Soon, a curiosity came into sight. A rude bridge crossed a cedar stream. At once I realized my folly – the dry “river bed” that I had assumed to be Bordens Mill Branch was not in fact anything so important, and this river – crossed by a very convenient bridge – was the river that had once powered the mill at Colliers Mill.

The trail led on through the woods in the direction of the lost lake. As I began to pass trees with bright orange blazes on them I began to get depressed. I felt cheated out of the opportunity to be the first person to visit Lost Lake. The path continued on, passing through a series of clearings and continuing on through the woods. After a half an hour of walking the blazes stopped, and I found myself in another clearing. To my right the land dropped down into swamp, and I could make out pools of standing water in-between the trees. According to my GPS, the lake was only a few hundred feet away. Now very happy that I had my knee boots on, I entered the swamp. Following a small trail of water, I soon found myself on the side of the lake. It was not more than thirty or forty feet long, and perhaps twenty across. The water was already nearly to the top of my boots so I dared not go any further.

The “Lost Lake” at Colliers Mills

Ten minutes later I was back on the trail towards the Jeep. It was late, and I was exhausted and slightly disappointed. It’s very likely that I was not the first person to visit the lake. It’s simply too easy to get to – especially as I found that had I continued to drive down the path that the Jeep was parked on, I would have been able to park right at the bridge I found.

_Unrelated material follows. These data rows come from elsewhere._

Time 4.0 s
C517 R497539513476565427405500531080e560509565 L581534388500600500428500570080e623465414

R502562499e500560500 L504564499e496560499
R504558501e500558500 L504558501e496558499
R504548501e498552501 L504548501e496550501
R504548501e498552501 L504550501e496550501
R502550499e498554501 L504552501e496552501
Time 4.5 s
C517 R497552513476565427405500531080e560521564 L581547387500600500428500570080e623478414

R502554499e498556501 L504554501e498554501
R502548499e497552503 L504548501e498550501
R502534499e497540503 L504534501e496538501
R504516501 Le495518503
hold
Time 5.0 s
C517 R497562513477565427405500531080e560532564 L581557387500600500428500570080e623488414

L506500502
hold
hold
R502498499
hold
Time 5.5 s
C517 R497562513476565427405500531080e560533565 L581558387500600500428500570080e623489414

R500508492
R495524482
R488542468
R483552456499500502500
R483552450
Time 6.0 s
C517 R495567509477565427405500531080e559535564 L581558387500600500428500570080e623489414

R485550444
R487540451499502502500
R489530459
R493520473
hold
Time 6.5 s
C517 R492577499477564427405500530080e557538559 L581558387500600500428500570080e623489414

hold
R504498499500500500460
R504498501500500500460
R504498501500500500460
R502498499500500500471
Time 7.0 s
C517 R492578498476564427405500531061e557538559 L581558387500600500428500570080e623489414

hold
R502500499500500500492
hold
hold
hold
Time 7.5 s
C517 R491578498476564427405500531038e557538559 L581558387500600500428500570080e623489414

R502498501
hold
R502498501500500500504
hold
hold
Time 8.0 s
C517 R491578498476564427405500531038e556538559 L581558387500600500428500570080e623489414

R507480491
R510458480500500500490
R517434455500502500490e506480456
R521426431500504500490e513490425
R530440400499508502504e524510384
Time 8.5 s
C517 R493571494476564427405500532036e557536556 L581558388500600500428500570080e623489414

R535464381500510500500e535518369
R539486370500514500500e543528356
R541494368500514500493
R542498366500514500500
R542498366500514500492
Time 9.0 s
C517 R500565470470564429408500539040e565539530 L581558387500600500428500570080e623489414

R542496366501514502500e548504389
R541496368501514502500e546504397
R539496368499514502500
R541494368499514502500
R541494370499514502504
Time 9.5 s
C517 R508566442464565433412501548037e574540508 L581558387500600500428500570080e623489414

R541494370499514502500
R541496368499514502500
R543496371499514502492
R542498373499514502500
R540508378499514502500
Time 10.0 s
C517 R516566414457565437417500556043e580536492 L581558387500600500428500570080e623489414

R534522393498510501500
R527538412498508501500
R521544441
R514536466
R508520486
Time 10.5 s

First published on NJPineBarrens.com in 2008

Despite the fact that I was didn’t chart any new territory, it still was an enjoyable day. The area isn’t overrun by people, and you do get a sense of isolation out there, despite the fact that every now and then you’ll see evidence of people being there before. In some ways, the Pine Barrens are ideal for weekend explorers, since help is never truly that far away.